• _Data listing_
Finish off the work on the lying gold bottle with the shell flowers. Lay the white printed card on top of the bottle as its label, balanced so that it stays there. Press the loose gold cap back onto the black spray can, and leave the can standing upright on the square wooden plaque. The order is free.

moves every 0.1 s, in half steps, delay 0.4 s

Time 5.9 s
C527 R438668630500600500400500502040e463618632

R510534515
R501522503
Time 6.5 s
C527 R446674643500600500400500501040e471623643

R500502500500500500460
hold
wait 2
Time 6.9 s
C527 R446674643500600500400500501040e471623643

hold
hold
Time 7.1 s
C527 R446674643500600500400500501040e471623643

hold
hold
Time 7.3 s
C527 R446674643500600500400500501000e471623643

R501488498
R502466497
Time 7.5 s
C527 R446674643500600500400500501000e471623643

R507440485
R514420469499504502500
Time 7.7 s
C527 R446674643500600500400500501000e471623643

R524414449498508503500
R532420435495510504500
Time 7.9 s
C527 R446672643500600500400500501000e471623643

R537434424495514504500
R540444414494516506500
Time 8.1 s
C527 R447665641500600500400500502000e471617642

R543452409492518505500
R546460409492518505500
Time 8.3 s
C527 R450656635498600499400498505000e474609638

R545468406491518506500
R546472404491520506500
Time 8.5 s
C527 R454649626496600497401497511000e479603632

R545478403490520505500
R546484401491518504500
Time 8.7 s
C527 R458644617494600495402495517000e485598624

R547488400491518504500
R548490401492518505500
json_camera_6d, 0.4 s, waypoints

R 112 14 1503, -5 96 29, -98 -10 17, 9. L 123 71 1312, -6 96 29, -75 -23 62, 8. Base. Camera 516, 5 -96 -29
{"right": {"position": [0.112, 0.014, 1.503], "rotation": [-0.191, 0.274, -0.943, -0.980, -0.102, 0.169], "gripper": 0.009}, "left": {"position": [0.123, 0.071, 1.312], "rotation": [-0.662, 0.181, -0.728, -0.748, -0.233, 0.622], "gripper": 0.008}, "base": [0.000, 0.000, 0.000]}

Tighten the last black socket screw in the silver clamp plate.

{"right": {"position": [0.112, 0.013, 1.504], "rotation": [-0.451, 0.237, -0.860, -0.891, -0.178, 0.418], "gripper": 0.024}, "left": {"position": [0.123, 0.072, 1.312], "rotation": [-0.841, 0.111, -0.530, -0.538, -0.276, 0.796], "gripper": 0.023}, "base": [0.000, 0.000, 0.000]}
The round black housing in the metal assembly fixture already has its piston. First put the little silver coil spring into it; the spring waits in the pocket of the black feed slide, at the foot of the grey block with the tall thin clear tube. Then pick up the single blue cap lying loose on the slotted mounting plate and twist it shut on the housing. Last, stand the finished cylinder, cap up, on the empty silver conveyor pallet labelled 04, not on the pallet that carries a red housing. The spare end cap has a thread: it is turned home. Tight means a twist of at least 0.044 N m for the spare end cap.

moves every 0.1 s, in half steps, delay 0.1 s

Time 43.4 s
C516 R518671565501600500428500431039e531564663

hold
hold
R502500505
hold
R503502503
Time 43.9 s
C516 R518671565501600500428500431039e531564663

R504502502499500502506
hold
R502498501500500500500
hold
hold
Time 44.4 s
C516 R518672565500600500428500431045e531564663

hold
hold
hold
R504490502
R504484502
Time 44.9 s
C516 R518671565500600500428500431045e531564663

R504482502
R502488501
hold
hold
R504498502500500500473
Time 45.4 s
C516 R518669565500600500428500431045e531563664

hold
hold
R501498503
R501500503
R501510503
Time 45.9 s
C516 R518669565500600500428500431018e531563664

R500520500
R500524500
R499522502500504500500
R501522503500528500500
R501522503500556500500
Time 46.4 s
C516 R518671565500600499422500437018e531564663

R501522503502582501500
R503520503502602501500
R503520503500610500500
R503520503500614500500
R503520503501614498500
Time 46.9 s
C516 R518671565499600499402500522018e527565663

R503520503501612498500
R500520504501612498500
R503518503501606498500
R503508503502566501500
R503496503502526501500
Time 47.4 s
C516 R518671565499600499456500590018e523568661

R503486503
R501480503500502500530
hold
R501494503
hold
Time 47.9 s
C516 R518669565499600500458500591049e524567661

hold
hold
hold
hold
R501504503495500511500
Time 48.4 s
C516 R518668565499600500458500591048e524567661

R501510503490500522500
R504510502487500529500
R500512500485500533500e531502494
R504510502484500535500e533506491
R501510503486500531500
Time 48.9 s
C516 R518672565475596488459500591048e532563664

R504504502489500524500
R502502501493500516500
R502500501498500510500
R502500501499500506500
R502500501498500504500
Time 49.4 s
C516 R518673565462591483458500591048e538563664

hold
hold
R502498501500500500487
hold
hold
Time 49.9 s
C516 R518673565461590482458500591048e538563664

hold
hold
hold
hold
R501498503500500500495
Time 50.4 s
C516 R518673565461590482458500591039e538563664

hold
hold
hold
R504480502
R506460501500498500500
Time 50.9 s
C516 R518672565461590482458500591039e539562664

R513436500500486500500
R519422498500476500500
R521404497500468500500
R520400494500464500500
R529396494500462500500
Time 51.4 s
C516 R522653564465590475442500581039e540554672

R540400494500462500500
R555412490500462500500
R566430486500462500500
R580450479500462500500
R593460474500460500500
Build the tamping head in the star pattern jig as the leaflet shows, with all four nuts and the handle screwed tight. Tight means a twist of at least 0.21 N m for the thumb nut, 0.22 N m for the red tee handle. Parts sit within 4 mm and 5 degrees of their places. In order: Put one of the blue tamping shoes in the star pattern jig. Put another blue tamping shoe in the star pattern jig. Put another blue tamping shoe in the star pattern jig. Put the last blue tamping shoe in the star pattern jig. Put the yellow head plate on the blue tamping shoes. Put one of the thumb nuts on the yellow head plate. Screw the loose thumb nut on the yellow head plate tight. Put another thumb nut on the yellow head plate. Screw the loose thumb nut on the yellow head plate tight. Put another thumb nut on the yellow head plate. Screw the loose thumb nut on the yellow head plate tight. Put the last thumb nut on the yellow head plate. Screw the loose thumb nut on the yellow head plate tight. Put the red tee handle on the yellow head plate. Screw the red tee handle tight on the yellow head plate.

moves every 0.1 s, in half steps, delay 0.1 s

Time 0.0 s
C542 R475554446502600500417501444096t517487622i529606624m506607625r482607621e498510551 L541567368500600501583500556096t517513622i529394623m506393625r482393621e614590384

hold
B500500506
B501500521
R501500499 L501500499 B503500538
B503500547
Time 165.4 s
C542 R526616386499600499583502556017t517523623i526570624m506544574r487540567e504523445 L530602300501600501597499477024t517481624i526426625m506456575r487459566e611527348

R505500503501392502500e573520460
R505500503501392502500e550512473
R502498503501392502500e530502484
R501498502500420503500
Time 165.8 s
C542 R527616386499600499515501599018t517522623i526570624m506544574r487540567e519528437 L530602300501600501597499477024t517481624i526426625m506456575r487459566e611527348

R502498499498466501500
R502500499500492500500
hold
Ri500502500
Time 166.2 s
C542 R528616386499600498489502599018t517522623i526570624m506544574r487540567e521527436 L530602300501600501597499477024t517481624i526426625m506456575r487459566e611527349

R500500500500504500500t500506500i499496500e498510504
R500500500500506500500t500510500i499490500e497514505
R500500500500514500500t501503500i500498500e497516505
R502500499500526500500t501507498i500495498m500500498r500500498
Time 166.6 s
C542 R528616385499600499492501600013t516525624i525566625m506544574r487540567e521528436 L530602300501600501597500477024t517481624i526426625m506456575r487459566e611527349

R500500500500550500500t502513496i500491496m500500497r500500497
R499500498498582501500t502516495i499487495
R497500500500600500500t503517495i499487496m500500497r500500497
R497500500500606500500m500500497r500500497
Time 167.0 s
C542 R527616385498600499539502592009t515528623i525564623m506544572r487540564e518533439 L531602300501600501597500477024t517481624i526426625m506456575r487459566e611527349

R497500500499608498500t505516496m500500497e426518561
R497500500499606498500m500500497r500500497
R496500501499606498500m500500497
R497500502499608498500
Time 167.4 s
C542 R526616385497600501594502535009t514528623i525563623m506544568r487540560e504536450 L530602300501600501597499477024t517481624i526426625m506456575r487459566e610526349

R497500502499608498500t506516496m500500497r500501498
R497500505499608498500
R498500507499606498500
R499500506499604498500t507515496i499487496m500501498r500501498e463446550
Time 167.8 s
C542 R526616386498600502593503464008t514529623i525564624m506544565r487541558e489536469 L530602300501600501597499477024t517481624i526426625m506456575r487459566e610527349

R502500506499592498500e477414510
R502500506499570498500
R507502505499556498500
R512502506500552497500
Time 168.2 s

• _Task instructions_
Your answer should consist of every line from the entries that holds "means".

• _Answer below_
The round black housing in the metal assembly fixture already has its piston. First put the little silver coil spring into it; the spring waits in the pocket of the black feed slide, at the foot of the grey block with the tall thin clear tube. Then pick up the single blue cap lying loose on the slotted mounting plate and twist it shut on the housing. Last, stand the finished cylinder, cap up, on the empty silver conveyor pallet labelled 04, not on the pallet that carries a red housing. The spare end cap has a thread: it is turned home. Tight means a twist of at least 0.044 N m for the spare end cap.
Build the tamping head in the star pattern jig as the leaflet shows, with all four nuts and the handle screwed tight. Tight means a twist of at least 0.21 N m for the thumb nut, 0.22 N m for the red tee handle. Parts sit within 4 mm and 5 degrees of their places. In order: Put one of the blue tamping shoes in the star pattern jig. Put another blue tamping shoe in the star pattern jig. Put another blue tamping shoe in the star pattern jig. Put the last blue tamping shoe in the star pattern jig. Put the yellow head plate on the blue tamping shoes. Put one of the thumb nuts on the yellow head plate. Screw the loose thumb nut on the yellow head plate tight. Put another thumb nut on the yellow head plate. Screw the loose thumb nut on the yellow head plate tight. Put another thumb nut on the yellow head plate. Screw the loose thumb nut on the yellow head plate tight. Put the last thumb nut on the yellow head plate. Screw the loose thumb nut on the yellow head plate tight. Put the red tee handle on the yellow head plate. Screw the red tee handle tight on the yellow head plate.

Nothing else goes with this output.